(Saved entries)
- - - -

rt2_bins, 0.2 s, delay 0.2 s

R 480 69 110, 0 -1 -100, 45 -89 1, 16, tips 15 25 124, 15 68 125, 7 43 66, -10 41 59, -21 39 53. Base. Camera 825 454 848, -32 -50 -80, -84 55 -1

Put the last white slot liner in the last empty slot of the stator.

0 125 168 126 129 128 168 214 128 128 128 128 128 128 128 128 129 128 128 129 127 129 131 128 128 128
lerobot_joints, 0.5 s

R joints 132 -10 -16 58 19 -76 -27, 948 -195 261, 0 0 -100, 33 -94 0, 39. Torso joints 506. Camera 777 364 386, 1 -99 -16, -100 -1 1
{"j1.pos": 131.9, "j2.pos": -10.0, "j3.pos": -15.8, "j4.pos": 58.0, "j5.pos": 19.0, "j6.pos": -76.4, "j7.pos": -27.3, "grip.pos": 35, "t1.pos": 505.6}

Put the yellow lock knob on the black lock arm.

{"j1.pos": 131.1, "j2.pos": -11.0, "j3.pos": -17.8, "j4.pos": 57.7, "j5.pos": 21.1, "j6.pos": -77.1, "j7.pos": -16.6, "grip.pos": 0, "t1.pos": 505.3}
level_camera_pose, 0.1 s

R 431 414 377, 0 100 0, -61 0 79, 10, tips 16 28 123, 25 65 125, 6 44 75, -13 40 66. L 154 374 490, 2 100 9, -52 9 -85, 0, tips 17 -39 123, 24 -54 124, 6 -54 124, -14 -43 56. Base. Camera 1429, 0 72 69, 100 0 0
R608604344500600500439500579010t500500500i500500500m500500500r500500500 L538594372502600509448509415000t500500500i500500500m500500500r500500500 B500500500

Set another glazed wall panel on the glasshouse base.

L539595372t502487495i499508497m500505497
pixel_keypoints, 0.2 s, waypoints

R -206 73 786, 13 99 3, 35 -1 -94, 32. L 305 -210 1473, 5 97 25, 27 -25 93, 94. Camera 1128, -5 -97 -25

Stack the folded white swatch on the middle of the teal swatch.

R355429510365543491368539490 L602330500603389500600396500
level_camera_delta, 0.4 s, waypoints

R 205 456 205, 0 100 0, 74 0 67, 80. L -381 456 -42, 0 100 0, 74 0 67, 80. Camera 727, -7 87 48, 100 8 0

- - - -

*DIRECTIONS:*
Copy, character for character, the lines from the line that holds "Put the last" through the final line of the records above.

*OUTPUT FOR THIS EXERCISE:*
Put the last white slot liner in the last empty slot of the stator.

0 125 168 126 129 128 168 214 128 128 128 128 128 128 128 128 129 128 128 129 127 129 131 128 128 128
lerobot_joints, 0.5 s

R joints 132 -10 -16 58 19 -76 -27, 948 -195 261, 0 0 -100, 33 -94 0, 39. Torso joints 506. Camera 777 364 386, 1 -99 -16, -100 -1 1
{"j1.pos": 131.9, "j2.pos": -10.0, "j3.pos": -15.8, "j4.pos": 58.0, "j5.pos": 19.0, "j6.pos": -76.4, "j7.pos": -27.3, "grip.pos": 35, "t1.pos": 505.6}

Put the yellow lock knob on the black lock arm.

{"j1.pos": 131.1, "j2.pos": -11.0, "j3.pos": -17.8, "j4.pos": 57.7, "j5.pos": 21.1, "j6.pos": -77.1, "j7.pos": -16.6, "grip.pos": 0, "t1.pos": 505.3}
level_camera_pose, 0.1 s

R 431 414 377, 0 100 0, -61 0 79, 10, tips 16 28 123, 25 65 125, 6 44 75, -13 40 66. L 154 374 490, 2 100 9, -52 9 -85, 0, tips 17 -39 123, 24 -54 124, 6 -54 124, -14 -43 56. Base. Camera 1429, 0 72 69, 100 0 0
R608604344500600500439500579010t500500500i500500500m500500500r500500500 L538594372502600509448509415000t500500500i500500500m500500500r500500500 B500500500

Set another glazed wall panel on the glasshouse base.

L539595372t502487495i499508497m500505497
pixel_keypoints, 0.2 s, waypoints

R -206 73 786, 13 99 3, 35 -1 -94, 32. L 305 -210 1473, 5 97 25, 27 -25 93, 94. Camera 1128, -5 -97 -25

Stack the folded white swatch on the middle of the teal swatch.

R355429510365543491368539490 L602330500603389500600396500
level_camera_delta, 0.4 s, waypoints

R 205 456 205, 0 100 0, 74 0 67, 80. L -381 456 -42, 0 100 0, 74 0 67, 80. Camera 727, -7 87 48, 100 8 0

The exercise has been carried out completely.